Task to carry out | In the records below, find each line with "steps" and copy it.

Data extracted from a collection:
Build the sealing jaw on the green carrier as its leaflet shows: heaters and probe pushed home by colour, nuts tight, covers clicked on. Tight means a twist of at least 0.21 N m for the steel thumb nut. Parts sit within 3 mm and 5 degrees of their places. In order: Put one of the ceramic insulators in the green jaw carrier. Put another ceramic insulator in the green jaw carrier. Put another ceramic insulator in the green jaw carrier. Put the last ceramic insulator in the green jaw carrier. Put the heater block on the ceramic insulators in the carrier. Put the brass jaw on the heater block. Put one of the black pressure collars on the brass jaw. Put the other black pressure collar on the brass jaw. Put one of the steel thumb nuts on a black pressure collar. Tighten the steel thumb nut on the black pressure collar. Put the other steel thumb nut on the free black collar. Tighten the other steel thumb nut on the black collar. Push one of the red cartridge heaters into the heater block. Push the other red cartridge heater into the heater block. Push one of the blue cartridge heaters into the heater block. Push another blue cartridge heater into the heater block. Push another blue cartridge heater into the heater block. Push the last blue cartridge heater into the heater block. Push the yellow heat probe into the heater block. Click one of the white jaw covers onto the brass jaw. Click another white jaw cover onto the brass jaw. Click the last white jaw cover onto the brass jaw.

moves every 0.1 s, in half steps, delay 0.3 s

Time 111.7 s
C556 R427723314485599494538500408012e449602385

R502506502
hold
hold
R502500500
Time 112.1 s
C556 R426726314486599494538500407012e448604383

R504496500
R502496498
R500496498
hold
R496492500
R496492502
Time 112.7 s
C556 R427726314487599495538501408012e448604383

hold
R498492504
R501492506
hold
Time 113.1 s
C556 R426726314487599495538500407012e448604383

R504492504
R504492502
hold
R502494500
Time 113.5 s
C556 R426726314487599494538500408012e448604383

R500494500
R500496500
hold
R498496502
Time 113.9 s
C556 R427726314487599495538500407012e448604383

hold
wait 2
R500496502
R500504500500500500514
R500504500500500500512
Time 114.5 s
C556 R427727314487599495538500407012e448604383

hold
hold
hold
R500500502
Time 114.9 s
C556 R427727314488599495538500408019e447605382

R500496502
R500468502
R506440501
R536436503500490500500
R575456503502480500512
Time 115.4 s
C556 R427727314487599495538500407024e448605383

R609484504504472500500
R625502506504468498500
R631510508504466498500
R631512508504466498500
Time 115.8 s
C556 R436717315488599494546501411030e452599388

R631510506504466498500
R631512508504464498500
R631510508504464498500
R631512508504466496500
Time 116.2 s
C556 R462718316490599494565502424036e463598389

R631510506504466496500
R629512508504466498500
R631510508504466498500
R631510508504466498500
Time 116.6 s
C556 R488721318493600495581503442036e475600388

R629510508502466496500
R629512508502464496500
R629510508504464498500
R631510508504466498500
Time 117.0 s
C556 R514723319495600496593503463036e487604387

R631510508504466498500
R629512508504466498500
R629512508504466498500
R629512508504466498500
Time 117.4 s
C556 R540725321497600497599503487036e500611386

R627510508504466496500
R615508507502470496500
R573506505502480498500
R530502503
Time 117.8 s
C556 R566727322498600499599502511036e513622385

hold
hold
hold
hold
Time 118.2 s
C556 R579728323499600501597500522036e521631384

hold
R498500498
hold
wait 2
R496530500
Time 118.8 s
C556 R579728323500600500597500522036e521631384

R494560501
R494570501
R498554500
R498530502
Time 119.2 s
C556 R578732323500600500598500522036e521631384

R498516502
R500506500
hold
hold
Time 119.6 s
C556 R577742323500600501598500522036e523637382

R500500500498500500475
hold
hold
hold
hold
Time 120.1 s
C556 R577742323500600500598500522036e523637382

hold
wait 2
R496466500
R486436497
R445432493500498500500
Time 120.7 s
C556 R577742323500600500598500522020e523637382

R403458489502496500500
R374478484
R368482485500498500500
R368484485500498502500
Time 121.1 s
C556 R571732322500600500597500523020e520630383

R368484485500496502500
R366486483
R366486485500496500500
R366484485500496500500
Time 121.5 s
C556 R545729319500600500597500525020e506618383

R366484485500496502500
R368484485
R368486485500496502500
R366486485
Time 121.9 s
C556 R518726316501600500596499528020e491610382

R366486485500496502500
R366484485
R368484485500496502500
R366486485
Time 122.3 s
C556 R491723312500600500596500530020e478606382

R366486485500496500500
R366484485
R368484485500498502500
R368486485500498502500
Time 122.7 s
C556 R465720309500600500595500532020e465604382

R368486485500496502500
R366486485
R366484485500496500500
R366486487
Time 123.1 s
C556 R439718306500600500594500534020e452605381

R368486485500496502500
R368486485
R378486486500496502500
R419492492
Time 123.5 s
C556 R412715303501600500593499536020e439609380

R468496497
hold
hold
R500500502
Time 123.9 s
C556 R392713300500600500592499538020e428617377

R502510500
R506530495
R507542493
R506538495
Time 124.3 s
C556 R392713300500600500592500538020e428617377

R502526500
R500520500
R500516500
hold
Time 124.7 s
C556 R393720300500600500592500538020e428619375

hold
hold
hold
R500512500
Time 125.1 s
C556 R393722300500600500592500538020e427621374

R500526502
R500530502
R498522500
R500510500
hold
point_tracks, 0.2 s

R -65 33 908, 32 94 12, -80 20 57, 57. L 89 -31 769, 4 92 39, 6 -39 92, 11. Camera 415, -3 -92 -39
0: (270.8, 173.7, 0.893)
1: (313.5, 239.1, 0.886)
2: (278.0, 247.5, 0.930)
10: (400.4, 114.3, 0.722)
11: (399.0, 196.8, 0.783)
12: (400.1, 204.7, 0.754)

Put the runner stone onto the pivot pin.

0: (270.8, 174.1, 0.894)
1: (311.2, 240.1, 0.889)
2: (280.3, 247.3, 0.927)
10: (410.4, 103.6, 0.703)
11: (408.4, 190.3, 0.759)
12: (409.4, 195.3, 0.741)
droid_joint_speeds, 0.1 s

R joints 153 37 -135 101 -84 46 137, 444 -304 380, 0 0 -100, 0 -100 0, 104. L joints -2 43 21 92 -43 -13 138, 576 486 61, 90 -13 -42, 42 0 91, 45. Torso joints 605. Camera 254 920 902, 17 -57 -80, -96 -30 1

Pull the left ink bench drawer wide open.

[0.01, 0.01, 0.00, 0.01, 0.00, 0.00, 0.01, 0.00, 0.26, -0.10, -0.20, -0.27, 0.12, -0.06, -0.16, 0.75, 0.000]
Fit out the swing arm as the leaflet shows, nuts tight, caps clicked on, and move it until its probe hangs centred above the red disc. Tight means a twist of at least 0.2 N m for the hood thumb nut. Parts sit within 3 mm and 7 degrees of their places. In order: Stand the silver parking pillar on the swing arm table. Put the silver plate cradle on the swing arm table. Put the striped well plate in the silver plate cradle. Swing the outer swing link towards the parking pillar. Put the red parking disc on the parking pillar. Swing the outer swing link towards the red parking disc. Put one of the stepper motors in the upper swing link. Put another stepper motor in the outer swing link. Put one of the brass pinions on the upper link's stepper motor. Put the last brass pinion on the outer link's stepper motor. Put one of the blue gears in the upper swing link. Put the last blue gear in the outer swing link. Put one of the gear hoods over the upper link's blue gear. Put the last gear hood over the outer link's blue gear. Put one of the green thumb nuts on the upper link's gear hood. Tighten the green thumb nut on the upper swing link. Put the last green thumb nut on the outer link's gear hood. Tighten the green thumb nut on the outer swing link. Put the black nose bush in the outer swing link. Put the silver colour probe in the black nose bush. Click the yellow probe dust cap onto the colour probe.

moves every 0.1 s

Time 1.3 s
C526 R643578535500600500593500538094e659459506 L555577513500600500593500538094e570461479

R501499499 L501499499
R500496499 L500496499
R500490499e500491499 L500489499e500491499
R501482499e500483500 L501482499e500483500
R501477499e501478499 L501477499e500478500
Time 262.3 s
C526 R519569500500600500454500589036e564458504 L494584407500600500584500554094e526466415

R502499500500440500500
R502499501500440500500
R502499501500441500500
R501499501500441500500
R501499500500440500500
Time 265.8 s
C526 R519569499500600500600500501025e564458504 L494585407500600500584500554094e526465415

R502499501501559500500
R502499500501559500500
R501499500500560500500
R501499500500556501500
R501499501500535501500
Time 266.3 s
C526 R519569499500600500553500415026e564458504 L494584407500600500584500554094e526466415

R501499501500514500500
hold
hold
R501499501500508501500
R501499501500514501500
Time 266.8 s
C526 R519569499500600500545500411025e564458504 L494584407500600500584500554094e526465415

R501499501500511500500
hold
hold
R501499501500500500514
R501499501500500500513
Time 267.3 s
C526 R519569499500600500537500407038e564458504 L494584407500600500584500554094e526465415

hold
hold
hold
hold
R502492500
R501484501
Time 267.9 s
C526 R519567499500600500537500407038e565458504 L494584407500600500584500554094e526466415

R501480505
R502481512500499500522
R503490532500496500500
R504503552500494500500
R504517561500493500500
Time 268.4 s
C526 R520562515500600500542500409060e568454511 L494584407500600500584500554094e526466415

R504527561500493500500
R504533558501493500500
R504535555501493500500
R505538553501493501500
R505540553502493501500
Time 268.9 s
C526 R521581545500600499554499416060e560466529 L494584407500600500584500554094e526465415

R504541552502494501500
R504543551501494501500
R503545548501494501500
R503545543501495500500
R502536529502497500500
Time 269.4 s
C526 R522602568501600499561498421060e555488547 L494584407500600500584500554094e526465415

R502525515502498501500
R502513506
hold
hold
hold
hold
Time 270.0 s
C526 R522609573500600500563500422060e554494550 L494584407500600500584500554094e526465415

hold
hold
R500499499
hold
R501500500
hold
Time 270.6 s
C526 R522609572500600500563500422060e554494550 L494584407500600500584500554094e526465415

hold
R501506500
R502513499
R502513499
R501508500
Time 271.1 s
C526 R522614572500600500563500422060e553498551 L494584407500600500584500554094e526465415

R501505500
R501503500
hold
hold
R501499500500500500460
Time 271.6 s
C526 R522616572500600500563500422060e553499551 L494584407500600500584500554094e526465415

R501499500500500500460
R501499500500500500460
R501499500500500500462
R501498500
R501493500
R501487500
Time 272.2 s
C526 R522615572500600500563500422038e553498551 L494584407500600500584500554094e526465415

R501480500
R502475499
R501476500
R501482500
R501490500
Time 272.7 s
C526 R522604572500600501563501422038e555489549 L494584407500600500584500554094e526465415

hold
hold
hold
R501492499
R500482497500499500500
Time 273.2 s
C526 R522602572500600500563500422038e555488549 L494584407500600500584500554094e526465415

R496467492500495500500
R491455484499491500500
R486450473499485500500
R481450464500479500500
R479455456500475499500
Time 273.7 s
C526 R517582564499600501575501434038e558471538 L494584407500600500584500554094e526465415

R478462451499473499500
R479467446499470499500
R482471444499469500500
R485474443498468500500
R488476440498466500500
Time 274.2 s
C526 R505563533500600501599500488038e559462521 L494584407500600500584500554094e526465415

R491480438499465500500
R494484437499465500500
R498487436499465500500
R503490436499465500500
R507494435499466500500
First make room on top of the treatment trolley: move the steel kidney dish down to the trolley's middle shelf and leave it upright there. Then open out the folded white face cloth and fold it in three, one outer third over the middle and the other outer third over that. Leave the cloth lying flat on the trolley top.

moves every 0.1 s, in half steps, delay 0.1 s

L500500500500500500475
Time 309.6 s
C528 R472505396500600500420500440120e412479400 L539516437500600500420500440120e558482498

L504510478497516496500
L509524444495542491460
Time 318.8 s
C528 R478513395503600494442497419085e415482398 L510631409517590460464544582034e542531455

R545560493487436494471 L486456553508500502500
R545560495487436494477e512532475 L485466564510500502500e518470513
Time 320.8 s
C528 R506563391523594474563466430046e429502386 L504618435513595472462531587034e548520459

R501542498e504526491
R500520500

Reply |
moves every 0.1 s, in half steps, delay 0.3 s
moves every 0.1 s, in half steps, delay 0.1 s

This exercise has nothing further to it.